Principles 8 and 9 merge into one truth: top clients don’t just stay. They ascend. And they want legacy impact.
So give them higher tiers (not) just more features, but deeper access, real influence on your work.
Then tie them to projects that outlive the invoice. Things they’ll point to years later and say “I helped build that.”
That’s how advocacy becomes automatic.
It’s not loyalty. It’s ownership.
Clienage9 calls this the Advocacy Stage. But don’t get hung up on the label. Do the work.
Watch what happens.
Stop Chasing Clients. Start Growing Them.
I’ve watched too many people panic when one client leaves.
That shaky, transactional list? It’s not a business. It’s a countdown.
You’re tired of the feast-or-famine cycle. You’re done with discounting just to fill the calendar.
Clienage9 fixes that. Not with theory. With nine real steps (starting) from where you are.
The Foundation Stage isn’t busywork. It’s your stability switch.
Don’t boil the ocean. Pick one principle this week. Like the Proactive Value Proposition.
And test it with your top three clients.
See what happens when you stop reacting and start leading.
You already know which client needs that conversation first.
So go have it.
Your future isn’t built on luck.
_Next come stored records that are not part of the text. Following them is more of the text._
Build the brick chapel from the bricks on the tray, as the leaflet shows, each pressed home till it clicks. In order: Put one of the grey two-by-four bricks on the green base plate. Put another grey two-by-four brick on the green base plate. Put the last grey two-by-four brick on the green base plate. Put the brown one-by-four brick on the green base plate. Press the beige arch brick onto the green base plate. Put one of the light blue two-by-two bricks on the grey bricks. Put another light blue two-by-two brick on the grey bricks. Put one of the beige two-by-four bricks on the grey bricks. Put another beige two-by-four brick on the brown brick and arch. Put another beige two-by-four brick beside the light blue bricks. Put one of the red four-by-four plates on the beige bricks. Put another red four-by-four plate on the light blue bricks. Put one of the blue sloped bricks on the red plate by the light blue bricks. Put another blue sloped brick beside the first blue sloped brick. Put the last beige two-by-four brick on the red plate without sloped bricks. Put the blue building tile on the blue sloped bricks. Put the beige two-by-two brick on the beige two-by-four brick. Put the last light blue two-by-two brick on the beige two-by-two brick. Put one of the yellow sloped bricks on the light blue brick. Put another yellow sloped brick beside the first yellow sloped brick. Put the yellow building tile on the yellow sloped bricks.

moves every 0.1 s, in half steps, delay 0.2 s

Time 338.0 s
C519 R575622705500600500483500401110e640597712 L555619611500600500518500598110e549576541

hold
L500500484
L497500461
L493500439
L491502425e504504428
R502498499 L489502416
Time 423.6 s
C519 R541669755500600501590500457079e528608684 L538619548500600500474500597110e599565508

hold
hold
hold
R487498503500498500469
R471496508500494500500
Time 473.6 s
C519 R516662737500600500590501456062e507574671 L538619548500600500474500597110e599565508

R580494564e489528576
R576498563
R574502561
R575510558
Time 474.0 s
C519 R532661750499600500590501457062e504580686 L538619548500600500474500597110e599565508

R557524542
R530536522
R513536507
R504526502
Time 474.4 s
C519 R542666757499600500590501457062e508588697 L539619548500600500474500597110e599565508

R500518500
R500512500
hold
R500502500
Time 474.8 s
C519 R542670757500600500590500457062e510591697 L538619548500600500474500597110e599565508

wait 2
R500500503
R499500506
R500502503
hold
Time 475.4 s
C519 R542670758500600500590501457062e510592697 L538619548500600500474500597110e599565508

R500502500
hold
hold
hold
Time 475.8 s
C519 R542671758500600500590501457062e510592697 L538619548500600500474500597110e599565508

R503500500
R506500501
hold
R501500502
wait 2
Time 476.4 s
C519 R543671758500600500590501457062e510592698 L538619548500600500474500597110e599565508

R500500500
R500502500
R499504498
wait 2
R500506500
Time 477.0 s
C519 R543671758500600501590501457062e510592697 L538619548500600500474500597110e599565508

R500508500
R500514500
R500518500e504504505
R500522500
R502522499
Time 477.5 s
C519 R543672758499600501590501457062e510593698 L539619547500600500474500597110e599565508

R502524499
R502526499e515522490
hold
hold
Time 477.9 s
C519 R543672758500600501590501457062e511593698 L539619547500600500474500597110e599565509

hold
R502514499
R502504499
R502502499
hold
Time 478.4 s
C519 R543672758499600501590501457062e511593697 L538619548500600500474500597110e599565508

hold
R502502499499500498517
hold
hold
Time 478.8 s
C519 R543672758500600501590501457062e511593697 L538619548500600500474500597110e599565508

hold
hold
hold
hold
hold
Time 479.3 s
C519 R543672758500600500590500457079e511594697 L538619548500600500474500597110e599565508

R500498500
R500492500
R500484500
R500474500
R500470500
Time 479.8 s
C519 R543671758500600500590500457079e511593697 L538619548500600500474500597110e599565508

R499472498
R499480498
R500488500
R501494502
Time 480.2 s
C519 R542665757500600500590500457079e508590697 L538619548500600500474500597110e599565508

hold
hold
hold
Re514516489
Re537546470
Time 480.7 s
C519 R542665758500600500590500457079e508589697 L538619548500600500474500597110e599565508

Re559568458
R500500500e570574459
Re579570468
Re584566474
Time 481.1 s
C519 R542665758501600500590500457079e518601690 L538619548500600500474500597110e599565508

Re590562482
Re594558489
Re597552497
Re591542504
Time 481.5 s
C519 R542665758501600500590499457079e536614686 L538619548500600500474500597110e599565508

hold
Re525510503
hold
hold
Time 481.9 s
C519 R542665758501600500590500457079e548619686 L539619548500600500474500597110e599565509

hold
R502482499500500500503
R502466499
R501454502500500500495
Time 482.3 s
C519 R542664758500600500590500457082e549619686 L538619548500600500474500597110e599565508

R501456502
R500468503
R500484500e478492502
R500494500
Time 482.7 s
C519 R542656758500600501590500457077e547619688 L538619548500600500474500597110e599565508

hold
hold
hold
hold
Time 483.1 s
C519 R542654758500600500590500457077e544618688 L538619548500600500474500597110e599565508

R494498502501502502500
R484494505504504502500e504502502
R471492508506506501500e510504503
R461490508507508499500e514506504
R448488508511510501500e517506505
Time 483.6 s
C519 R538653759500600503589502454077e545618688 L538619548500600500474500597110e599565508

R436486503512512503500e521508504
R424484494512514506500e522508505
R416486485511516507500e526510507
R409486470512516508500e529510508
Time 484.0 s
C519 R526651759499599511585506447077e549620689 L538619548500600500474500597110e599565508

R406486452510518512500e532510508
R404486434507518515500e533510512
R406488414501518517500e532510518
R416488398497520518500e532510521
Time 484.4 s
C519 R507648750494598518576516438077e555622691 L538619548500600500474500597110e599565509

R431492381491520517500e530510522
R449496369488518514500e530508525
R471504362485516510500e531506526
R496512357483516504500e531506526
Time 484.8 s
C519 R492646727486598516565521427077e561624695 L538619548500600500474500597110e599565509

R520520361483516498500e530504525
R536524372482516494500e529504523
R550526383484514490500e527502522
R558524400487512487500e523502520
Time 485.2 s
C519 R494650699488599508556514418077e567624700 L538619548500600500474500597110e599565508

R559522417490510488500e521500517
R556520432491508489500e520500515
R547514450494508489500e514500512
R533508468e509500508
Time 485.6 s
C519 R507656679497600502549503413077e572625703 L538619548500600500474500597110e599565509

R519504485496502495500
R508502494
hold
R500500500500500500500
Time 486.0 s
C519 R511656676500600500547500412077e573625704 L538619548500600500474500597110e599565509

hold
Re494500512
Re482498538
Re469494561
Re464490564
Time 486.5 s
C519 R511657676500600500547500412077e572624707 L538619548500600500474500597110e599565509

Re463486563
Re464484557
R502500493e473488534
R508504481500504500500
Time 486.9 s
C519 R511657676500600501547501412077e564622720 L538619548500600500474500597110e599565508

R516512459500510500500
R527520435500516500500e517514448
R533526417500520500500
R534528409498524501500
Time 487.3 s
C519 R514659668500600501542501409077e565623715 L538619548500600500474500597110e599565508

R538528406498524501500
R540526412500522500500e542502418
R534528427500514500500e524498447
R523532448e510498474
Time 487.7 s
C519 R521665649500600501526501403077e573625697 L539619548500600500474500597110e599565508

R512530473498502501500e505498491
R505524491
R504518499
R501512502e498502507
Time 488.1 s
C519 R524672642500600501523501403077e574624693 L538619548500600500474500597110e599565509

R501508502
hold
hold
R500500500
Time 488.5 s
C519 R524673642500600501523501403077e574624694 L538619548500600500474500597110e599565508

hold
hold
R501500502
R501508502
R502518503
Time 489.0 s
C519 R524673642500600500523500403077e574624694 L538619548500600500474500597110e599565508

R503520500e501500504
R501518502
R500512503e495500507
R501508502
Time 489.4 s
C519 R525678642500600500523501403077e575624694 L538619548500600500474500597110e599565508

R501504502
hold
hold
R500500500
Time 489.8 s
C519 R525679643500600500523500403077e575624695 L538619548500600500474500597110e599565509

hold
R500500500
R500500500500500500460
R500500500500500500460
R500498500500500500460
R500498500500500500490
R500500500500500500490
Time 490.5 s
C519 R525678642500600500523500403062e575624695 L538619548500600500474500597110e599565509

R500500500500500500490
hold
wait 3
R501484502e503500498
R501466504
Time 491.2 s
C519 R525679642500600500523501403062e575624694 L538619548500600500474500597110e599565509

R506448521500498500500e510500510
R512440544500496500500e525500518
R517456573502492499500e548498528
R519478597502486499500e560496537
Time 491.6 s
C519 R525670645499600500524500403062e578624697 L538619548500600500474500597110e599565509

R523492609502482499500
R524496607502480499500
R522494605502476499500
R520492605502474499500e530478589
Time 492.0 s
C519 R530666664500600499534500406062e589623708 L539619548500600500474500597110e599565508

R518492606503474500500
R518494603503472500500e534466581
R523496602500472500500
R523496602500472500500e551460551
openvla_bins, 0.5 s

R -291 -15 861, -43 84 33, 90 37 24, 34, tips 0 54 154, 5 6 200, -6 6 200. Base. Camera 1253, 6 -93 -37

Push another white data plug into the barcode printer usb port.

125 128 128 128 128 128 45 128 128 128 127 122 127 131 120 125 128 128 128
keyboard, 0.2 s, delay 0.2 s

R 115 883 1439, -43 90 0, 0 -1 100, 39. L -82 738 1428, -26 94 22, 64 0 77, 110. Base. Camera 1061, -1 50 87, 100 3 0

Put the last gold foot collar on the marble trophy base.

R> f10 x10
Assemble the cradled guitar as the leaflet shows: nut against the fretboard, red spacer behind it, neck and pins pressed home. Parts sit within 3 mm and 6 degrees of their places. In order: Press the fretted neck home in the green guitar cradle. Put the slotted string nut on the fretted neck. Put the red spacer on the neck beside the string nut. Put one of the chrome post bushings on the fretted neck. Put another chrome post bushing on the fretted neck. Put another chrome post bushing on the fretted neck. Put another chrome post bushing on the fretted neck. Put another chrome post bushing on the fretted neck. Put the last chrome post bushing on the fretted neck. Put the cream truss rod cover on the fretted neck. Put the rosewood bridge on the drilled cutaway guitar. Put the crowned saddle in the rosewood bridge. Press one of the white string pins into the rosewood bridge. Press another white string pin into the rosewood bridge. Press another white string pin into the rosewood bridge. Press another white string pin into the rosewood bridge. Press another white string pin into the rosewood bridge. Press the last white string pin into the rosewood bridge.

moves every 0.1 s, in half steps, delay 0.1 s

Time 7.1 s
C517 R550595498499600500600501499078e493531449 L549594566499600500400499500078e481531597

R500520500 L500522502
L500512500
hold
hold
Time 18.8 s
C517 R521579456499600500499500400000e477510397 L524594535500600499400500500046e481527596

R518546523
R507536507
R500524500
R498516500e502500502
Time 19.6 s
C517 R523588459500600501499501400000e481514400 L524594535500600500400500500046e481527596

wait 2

It’s built on choices like this one.
Start today.


Ask Billy Switzertys how they got into upcoming game releases and you'll probably get a longer answer than you expected. The short version: Billy started doing it, got genuinely hooked, and at some point realized they had accumulated enough hard-won knowledge that it would be a waste not to share it. So they started writing.
What makes Billy worth reading is that they skips the obvious stuff. Nobody needs another surface-level take on Upcoming Game Releases, Latest Gaming News, Game Reviews and Critiques. What readers actually want is the nuance — the part that only becomes clear after you've made a few mistakes and figured out why. That's the territory Billy operates in. The writing is direct, occasionally blunt, and always built around what's actually true rather than what sounds good in an article. They has little patience for filler, which means they's pieces tend to be denser with real information than the average post on the same subject.
Billy doesn't write to impress anyone. They writes because they has things to say that they genuinely thinks people should hear. That motivation — basic as it sounds — produces something noticeably different from content written for clicks or word count. Readers pick up on it. The comments on Billy's work tend to reflect that.